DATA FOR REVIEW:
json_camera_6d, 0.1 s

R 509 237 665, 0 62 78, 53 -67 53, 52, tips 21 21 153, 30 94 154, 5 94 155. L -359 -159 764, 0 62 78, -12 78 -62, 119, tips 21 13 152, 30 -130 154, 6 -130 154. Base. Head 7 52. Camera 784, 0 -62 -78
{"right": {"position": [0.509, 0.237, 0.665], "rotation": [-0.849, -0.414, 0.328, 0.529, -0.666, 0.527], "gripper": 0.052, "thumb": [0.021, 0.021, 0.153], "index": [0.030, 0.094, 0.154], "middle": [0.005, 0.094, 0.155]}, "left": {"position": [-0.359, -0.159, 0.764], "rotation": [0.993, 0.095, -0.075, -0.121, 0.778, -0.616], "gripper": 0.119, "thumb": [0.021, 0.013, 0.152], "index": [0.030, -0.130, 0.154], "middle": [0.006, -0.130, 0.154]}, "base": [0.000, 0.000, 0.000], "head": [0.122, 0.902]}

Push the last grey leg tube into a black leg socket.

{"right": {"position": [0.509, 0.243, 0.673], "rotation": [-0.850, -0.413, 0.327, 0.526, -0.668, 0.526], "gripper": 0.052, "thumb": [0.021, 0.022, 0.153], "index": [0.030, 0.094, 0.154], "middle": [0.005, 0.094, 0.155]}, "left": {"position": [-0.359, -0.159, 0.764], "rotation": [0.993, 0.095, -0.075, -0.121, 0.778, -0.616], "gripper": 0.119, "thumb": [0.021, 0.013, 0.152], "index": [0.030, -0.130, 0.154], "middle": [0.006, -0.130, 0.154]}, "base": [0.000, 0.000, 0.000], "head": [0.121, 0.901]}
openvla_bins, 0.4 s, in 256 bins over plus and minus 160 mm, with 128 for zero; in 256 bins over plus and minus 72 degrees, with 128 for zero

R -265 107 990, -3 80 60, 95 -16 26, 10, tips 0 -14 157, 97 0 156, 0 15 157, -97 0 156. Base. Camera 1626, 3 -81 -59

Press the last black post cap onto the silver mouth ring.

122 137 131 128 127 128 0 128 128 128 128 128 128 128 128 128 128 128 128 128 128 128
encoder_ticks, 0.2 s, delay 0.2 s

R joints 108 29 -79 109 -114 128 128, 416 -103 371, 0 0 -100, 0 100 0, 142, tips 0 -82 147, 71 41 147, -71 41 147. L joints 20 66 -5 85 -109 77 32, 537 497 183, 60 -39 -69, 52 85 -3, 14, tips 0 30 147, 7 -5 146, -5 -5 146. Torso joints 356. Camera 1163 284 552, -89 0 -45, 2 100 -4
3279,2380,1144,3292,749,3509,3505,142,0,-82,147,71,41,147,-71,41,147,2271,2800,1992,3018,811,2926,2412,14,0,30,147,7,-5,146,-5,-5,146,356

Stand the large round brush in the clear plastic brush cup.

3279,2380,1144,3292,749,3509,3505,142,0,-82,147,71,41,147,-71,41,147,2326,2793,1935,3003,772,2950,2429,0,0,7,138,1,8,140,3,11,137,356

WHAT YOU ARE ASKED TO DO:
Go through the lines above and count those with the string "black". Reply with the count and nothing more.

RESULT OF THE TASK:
2